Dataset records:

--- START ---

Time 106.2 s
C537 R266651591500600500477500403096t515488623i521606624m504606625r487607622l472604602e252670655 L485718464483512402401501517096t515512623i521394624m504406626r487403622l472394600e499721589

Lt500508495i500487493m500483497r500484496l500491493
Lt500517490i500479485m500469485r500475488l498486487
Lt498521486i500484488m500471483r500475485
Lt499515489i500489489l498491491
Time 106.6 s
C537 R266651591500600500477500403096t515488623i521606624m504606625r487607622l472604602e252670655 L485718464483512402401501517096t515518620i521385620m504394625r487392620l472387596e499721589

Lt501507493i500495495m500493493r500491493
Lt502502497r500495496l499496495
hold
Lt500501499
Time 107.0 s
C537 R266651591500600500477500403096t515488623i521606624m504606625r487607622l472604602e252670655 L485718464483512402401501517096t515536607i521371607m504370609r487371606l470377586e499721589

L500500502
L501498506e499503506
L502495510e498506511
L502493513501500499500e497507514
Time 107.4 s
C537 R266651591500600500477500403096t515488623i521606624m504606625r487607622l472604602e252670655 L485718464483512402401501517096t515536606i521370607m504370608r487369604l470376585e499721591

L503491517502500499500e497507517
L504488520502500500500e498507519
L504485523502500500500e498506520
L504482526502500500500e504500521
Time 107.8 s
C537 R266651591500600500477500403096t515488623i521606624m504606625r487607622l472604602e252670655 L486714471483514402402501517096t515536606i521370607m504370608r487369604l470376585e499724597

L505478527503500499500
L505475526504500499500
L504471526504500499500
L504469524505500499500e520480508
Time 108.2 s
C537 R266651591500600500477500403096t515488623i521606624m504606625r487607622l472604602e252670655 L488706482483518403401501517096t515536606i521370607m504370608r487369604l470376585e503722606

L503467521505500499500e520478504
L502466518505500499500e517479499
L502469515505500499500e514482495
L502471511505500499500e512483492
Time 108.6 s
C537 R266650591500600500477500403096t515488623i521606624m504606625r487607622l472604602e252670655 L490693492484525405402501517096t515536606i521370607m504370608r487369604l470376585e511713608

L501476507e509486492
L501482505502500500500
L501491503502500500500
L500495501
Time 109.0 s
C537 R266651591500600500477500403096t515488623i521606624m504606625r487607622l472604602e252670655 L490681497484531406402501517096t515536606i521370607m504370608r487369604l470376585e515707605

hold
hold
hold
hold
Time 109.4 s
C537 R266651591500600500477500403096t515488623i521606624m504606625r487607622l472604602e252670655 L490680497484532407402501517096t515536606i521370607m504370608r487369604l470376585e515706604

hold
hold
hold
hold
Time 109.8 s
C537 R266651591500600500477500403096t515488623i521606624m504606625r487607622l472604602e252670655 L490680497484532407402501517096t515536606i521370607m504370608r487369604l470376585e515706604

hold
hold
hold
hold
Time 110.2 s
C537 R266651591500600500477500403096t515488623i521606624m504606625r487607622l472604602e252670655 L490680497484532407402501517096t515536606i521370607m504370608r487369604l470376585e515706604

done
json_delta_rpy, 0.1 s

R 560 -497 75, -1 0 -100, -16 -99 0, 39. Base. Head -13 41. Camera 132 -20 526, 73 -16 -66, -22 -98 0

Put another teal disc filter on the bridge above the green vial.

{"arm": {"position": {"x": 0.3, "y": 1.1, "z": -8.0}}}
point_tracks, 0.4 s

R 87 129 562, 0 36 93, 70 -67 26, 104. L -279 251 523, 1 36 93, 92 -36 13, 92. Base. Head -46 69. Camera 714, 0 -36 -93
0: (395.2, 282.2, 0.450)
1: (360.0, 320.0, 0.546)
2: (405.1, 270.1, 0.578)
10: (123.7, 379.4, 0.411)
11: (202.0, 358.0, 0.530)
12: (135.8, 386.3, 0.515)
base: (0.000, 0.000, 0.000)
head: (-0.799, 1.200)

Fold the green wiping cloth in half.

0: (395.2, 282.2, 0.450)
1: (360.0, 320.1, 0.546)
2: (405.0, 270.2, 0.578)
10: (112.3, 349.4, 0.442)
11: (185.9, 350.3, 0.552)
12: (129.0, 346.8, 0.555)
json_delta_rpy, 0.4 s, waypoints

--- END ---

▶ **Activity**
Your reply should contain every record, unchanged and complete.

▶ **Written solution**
Time 106.2 s
C537 R266651591500600500477500403096t515488623i521606624m504606625r487607622l472604602e252670655 L485718464483512402401501517096t515512623i521394624m504406626r487403622l472394600e499721589

Lt500508495i500487493m500483497r500484496l500491493
Lt500517490i500479485m500469485r500475488l498486487
Lt498521486i500484488m500471483r500475485
Lt499515489i500489489l498491491
Time 106.6 s
C537 R266651591500600500477500403096t515488623i521606624m504606625r487607622l472604602e252670655 L485718464483512402401501517096t515518620i521385620m504394625r487392620l472387596e499721589

Lt501507493i500495495m500493493r500491493
Lt502502497r500495496l499496495
hold
Lt500501499
Time 107.0 s
C537 R266651591500600500477500403096t515488623i521606624m504606625r487607622l472604602e252670655 L485718464483512402401501517096t515536607i521371607m504370609r487371606l470377586e499721589

L500500502
L501498506e499503506
L502495510e498506511
L502493513501500499500e497507514
Time 107.4 s
C537 R266651591500600500477500403096t515488623i521606624m504606625r487607622l472604602e252670655 L485718464483512402401501517096t515536606i521370607m504370608r487369604l470376585e499721591

L503491517502500499500e497507517
L504488520502500500500e498507519
L504485523502500500500e498506520
L504482526502500500500e504500521
Time 107.8 s
C537 R266651591500600500477500403096t515488623i521606624m504606625r487607622l472604602e252670655 L486714471483514402402501517096t515536606i521370607m504370608r487369604l470376585e499724597

L505478527503500499500
L505475526504500499500
L504471526504500499500
L504469524505500499500e520480508
Time 108.2 s
C537 R266651591500600500477500403096t515488623i521606624m504606625r487607622l472604602e252670655 L488706482483518403401501517096t515536606i521370607m504370608r487369604l470376585e503722606

L503467521505500499500e520478504
L502466518505500499500e517479499
L502469515505500499500e514482495
L502471511505500499500e512483492
Time 108.6 s
C537 R266650591500600500477500403096t515488623i521606624m504606625r487607622l472604602e252670655 L490693492484525405402501517096t515536606i521370607m504370608r487369604l470376585e511713608

L501476507e509486492
L501482505502500500500
L501491503502500500500
L500495501
Time 109.0 s
C537 R266651591500600500477500403096t515488623i521606624m504606625r487607622l472604602e252670655 L490681497484531406402501517096t515536606i521370607m504370608r487369604l470376585e515707605

hold
hold
hold
hold
Time 109.4 s
C537 R266651591500600500477500403096t515488623i521606624m504606625r487607622l472604602e252670655 L490680497484532407402501517096t515536606i521370607m504370608r487369604l470376585e515706604

hold
hold
hold
hold
Time 109.8 s
C537 R266651591500600500477500403096t515488623i521606624m504606625r487607622l472604602e252670655 L490680497484532407402501517096t515536606i521370607m504370608r487369604l470376585e515706604

hold
hold
hold
hold
Time 110.2 s
C537 R266651591500600500477500403096t515488623i521606624m504606625r487607622l472604602e252670655 L490680497484532407402501517096t515536606i521370607m504370608r487369604l470376585e515706604

done
json_delta_rpy, 0.1 s

R 560 -497 75, -1 0 -100, -16 -99 0, 39. Base. Head -13 41. Camera 132 -20 526, 73 -16 -66, -22 -98 0

Put another teal disc filter on the bridge above the green vial.

{"arm": {"position": {"x": 0.3, "y": 1.1, "z": -8.0}}}
point_tracks, 0.4 s

R 87 129 562, 0 36 93, 70 -67 26, 104. L -279 251 523, 1 36 93, 92 -36 13, 92. Base. Head -46 69. Camera 714, 0 -36 -93
0: (395.2, 282.2, 0.450)
1: (360.0, 320.0, 0.546)
2: (405.1, 270.1, 0.578)
10: (123.7, 379.4, 0.411)
11: (202.0, 358.0, 0.530)
12: (135.8, 386.3, 0.515)
base: (0.000, 0.000, 0.000)
head: (-0.799, 1.200)

Fold the green wiping cloth in half.

0: (395.2, 282.2, 0.450)
1: (360.0, 320.1, 0.546)
2: (405.0, 270.2, 0.578)
10: (112.3, 349.4, 0.442)
11: (185.9, 350.3, 0.552)
12: (129.0, 346.8, 0.555)
json_delta_rpy, 0.4 s, waypoints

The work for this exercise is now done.